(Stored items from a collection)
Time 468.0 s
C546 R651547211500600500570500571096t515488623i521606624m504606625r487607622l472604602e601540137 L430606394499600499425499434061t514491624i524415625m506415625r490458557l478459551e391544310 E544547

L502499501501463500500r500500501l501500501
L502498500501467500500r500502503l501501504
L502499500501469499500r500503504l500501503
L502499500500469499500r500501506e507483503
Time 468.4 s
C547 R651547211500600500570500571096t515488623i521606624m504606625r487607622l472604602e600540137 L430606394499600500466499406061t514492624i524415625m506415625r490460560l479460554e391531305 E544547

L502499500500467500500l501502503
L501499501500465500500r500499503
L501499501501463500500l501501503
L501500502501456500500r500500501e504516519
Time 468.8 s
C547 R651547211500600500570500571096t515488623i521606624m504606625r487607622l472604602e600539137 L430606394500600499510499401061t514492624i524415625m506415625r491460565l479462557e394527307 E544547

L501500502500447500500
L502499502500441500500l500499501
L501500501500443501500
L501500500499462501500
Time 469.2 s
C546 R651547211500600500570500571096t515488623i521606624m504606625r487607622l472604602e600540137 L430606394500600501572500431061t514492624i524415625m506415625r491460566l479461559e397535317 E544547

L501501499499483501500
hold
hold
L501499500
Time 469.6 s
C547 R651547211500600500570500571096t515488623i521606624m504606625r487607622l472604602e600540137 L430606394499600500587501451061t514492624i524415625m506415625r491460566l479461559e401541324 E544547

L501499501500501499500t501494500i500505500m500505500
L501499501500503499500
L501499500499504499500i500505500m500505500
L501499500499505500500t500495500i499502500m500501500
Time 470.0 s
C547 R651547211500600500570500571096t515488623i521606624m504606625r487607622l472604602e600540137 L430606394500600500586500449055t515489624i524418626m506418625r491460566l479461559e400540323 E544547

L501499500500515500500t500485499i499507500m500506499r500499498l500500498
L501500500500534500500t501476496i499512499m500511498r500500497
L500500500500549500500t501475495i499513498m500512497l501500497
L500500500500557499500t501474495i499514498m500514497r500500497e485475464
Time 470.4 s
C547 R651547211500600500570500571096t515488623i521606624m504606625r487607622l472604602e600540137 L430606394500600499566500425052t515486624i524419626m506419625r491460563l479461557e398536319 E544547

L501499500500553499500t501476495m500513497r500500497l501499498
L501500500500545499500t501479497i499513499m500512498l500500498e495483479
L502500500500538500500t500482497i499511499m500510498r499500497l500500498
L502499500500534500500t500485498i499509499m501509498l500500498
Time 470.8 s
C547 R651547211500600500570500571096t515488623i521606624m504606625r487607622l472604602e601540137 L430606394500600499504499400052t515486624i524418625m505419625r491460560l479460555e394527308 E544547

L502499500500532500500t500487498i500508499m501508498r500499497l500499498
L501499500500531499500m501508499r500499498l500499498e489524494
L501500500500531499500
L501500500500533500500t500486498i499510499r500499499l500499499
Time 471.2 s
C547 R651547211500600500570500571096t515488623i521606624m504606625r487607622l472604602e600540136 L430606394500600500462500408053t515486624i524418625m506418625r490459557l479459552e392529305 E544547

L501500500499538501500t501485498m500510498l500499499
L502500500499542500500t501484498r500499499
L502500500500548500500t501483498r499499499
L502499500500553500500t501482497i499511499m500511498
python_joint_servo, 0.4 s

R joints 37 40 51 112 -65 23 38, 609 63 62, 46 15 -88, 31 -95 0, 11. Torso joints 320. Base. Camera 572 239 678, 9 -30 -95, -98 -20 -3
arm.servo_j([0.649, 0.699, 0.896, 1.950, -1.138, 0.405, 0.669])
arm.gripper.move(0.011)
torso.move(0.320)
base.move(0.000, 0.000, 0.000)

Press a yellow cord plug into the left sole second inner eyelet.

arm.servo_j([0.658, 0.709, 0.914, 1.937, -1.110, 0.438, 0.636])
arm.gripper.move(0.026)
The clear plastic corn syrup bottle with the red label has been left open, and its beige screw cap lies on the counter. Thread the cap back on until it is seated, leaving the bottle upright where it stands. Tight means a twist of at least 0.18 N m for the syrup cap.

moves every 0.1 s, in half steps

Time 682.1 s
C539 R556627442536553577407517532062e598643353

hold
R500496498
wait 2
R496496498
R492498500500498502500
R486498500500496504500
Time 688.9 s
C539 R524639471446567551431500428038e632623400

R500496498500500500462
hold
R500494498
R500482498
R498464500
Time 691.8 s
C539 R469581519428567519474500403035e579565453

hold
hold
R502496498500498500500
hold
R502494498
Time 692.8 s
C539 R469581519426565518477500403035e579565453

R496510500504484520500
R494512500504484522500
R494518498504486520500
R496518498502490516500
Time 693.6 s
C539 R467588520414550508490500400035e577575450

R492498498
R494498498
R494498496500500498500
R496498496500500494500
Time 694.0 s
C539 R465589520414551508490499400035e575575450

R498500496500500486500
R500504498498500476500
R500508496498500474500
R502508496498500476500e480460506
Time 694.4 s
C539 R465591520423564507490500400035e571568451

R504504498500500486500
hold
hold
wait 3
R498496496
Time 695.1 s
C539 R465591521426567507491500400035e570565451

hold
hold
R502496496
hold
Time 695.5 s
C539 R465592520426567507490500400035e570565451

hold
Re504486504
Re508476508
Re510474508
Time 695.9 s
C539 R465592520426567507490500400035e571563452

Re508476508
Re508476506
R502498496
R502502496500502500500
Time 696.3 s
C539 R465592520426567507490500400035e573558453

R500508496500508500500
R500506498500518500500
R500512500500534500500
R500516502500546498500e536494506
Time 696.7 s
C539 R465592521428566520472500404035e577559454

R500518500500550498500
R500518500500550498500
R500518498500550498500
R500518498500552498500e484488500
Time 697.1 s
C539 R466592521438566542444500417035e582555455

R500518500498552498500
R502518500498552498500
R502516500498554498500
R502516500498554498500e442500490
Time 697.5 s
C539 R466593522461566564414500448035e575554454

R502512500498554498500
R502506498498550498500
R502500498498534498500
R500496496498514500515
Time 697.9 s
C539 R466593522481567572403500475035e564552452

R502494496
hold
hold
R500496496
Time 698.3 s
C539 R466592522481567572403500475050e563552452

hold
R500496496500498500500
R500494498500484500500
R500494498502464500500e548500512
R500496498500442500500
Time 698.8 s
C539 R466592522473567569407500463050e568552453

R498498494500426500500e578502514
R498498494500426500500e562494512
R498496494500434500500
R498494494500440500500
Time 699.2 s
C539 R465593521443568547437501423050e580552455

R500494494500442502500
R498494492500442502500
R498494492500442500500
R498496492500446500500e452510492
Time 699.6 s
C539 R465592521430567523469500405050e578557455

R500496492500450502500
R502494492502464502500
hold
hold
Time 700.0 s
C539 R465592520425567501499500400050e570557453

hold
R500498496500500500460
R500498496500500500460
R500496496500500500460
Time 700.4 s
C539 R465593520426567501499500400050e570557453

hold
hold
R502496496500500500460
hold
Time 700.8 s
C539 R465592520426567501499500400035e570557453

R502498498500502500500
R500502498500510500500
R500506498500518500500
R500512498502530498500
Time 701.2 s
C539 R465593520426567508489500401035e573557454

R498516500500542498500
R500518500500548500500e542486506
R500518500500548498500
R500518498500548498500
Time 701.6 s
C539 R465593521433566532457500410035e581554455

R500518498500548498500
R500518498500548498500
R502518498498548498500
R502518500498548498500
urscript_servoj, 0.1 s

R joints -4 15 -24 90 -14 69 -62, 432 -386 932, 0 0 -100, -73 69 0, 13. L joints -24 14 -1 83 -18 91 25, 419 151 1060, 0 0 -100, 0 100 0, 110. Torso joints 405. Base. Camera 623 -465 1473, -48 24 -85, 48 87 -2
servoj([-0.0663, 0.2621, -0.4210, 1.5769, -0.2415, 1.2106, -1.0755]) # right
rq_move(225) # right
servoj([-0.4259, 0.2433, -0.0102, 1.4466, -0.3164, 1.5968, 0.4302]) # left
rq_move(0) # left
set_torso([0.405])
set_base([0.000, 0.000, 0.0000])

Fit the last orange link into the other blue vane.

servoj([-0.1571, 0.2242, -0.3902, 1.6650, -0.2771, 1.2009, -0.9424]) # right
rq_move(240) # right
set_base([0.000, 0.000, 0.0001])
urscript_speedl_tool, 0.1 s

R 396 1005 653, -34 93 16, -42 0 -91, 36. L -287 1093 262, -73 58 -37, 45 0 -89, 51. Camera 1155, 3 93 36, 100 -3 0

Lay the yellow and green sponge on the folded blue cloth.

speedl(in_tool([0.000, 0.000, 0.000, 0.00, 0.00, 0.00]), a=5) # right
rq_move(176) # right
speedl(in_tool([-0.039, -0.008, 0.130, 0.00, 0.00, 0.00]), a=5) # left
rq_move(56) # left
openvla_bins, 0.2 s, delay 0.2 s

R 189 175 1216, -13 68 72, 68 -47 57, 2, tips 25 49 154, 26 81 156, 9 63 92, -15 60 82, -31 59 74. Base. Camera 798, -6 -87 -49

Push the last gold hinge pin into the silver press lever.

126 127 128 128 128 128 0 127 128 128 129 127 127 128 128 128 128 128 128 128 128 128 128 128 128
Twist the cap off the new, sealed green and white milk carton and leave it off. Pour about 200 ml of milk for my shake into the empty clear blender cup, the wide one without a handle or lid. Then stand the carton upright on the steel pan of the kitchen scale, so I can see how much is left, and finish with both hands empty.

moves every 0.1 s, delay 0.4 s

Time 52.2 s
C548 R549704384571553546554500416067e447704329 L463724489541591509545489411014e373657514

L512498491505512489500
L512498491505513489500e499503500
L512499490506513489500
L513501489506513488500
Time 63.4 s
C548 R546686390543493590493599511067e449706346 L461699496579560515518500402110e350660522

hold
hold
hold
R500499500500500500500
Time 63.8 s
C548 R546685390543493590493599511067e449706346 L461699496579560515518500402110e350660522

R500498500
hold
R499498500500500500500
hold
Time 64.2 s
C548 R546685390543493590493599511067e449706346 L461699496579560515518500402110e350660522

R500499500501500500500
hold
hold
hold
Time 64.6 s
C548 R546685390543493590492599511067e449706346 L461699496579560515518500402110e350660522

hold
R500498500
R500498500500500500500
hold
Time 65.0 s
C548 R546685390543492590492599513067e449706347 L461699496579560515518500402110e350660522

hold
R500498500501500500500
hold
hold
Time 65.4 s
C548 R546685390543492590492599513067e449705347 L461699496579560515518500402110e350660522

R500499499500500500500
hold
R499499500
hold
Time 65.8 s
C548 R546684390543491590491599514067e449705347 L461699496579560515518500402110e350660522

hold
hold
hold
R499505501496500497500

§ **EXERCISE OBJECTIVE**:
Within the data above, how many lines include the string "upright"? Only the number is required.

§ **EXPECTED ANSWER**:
2